Нередко, выходя в такую вот погоду, Анфертьев лишь крякал, сокрушаясь, что не может увековечить на все будущие времена двух ворон, хрипло лающих на столбе, свет фонаря в мокрой листве или разноцветный пасьянс окон высотного дома. Но, досадливо щелкнув пальцами, он как бы снимал эти картинки, все-таки снимал и навсегда запоминал. Зачастую Анфертьеву и не требовался аппарат, он сам превратился в ходячую камеру-обскуру, известную, между прочим, еще достославному Ибн-аль-Хайтаму, жившему никак не менее тысячи лет назад. Казалось бы, у Вадима Кузьмича постоянно Должно быть хорошее настроение, ан нет! Как-то уж очень близко к сердцу он принимал и хмурость жены, и недовольство директора товарища Подчуфарина, и Фубость продавцов выбивала Анфертьева из душевного благорасположения. Он понимал, что в самом деле трудно ублажать рыскающих между магазинами домохозяек или сбежавших с работы чиновников, научных работников, канцеляристов, раздраженных друг другом, очередями и теми же продавцами.
Возможно, об этом и не стоило говорить, потому что всем нам бывает паршиво, когда нас облает туповатая баба в замусоленном халате, но Анфертьеву почему-то доставалось чаще других. Возвращаясь домой уже в полной темноте, вдыхая ночной воздух, настоянный на сырой коре деревьев, на желтой горечи листьев, на бензиновых отходах машин, он был почти горд собой — купив водки, хлеба и колбасы, Анфертьев умудрился не проронить ни слова. Правда, услышал все-таки брошенное ему вслед: «Ходят тут, как воды в рот набрали!», но сегодня это лишь позабавило его.

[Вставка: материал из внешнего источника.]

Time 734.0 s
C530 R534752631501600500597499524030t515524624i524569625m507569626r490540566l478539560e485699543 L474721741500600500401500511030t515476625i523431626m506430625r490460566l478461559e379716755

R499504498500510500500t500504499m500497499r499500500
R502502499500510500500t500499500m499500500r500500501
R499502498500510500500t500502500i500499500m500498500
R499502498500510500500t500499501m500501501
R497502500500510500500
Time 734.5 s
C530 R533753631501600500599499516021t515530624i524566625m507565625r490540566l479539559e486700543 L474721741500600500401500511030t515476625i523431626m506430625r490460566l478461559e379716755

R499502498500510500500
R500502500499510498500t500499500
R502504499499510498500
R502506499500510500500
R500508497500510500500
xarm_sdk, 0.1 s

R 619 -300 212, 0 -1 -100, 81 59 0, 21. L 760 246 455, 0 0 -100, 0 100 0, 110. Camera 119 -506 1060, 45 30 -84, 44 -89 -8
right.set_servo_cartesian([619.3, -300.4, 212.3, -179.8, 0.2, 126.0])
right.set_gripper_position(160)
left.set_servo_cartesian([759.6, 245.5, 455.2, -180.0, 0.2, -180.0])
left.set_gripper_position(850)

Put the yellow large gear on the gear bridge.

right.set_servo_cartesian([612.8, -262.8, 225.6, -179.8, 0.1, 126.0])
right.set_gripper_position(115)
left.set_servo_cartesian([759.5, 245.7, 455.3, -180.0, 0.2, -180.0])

Дома Анфертьев застал окончание уборки. Посуда была вымыта, раковина продраена какими-то порошками с романтическими названиями, Танька стаскивала со всей квартиры в свой угол бантики, карандаши, куски пластилина с завязшими в них пуговицами, головы и туловища кукол, рассыпавшиеся от безжалостного чтения книжки. Стол в комнате светился льняной скатертью с квадратами нетронутых складок, на Наталье Михайловне красовалось тесноватое платье из панбархата цвета хаки, и даже кольцо, ребята, она надела золотое обручальное кольцо, а на Таньку — новые тапочки. Надколотый кувшин исчез с полки, роскошный альбом вынут из ряда книг и поставлен лицом к Вовушке, опять для Вовушки в передней стояли расшитые комнатные туфли, за которыми битых три часа, самых лучших в ее жизни три часа Наталья Михайловна простояла в очереди. На креслах, которым Вадим Кузьмич самолично дважды менял обшивку, лежали накидки — вдруг Вовушка пожелает сесть, а если не сядет, тоже не беда, кресла будут радовать Вовушкин взор. И он подумает, он вынужден будет подумать, он просто никуда не денется от мысли, что Вадька Анфертьев неплохо, черт его подери, устроился в жизни! У него, у этого подонка Анфертьева, жена с монетным профилем, прелестный ребенок, отличная квартира из двух комнат, с прихожей в два квадратных метра, кухней, раздельными удобствами, окнами, с потолком и полом, у него кресла с алыми накидками, изготовленными народными мастерами Украины, альбом с сюрреалистической обложкой, у него комнатные тапки, расшитые цветными нитками в дружественной Индии, а для гостей у него всегда найдется бутылка водки, кусок колбасы и банка сайры, которая недавно и, кажется, навсегда попала в разряд изысканнейших блюд. «О! — подумает Вовушка. — Анфертьев всегда был парень не промах, и уж если кому завидовать в жизни, то, конечно, этому пройдохе Анфертьеву, мать его за ногу!»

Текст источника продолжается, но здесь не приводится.